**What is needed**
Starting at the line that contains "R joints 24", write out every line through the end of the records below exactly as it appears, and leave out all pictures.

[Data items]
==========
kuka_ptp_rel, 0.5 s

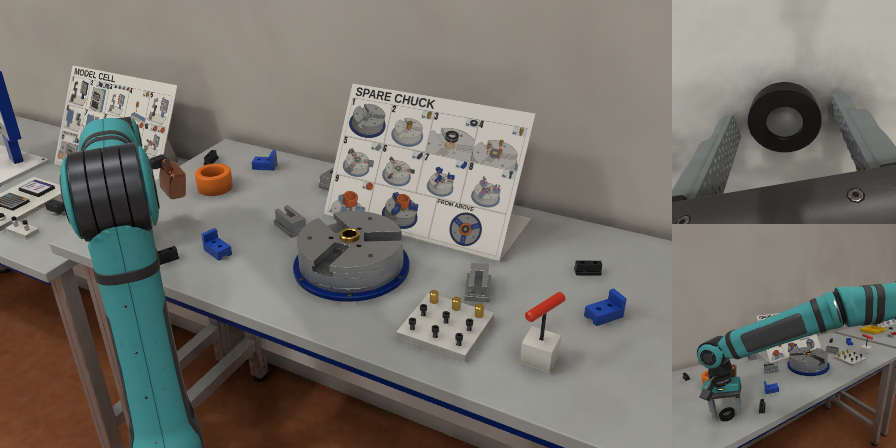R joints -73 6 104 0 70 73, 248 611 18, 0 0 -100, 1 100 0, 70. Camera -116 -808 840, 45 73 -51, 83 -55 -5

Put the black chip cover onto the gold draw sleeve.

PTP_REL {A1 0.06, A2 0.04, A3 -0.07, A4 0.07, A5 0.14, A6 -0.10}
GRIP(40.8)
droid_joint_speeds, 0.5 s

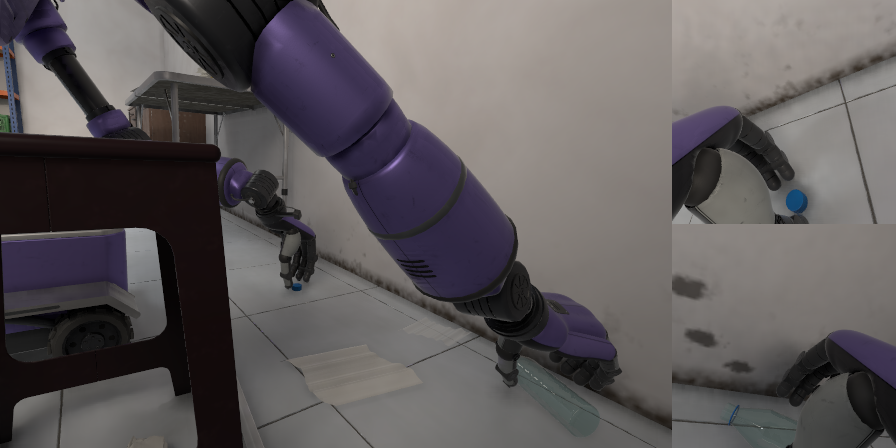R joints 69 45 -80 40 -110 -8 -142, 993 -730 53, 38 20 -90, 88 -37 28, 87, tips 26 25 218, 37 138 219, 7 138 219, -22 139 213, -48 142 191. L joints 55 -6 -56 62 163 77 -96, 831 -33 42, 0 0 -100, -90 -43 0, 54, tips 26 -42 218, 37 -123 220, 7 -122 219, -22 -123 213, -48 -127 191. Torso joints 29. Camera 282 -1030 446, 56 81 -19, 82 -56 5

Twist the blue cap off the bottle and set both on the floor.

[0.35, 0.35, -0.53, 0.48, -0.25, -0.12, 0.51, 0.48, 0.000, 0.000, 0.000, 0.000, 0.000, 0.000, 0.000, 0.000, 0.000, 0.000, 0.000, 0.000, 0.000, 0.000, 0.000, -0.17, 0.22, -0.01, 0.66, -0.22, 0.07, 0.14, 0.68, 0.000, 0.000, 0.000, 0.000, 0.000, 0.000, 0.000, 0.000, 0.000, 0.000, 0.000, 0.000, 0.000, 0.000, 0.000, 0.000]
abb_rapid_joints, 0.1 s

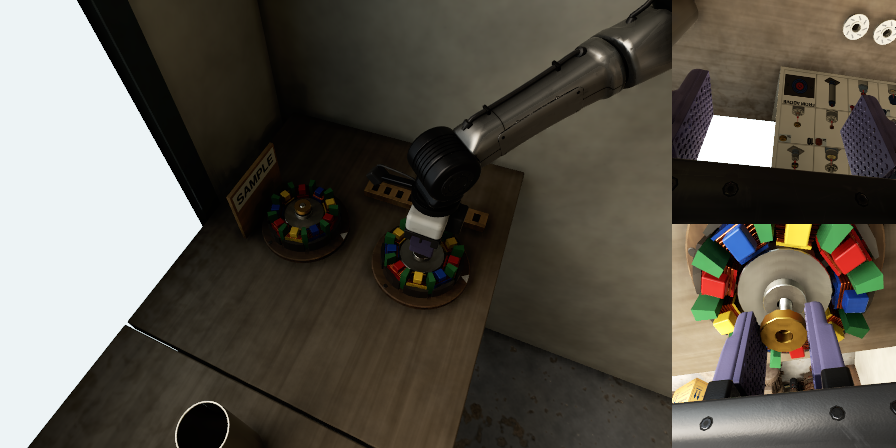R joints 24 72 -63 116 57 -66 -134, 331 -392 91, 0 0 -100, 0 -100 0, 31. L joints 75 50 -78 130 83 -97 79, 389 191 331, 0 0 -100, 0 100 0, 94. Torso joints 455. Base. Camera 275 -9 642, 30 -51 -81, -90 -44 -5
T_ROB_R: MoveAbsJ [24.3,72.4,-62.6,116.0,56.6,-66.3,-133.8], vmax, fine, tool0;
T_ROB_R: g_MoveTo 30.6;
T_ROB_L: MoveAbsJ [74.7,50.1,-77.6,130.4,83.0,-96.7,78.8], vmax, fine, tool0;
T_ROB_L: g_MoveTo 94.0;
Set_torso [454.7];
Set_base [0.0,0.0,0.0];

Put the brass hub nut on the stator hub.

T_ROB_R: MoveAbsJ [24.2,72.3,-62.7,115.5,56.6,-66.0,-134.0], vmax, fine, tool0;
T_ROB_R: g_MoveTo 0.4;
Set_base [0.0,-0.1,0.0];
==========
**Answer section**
R joints 24 72 -63 116 57 -66 -134, 331 -392 91, 0 0 -100, 0 -100 0, 31. L joints 75 50 -78 130 83 -97 79, 389 191 331, 0 0 -100, 0 100 0, 94. Torso joints 455. Base. Camera 275 -9 642, 30 -51 -81, -90 -44 -5
T_ROB_R: MoveAbsJ [24.3,72.4,-62.6,116.0,56.6,-66.3,-133.8], vmax, fine, tool0;
T_ROB_R: g_MoveTo 30.6;
T_ROB_L: MoveAbsJ [74.7,50.1,-77.6,130.4,83.0,-96.7,78.8], vmax, fine, tool0;
T_ROB_L: g_MoveTo 94.0;
Set_torso [454.7];
Set_base [0.0,0.0,0.0];

Put the brass hub nut on the stator hub.

T_ROB_R: MoveAbsJ [24.2,72.3,-62.7,115.5,56.6,-66.0,-134.0], vmax, fine, tool0;
T_ROB_R: g_MoveTo 0.4;
Set_base [0.0,-0.1,0.0];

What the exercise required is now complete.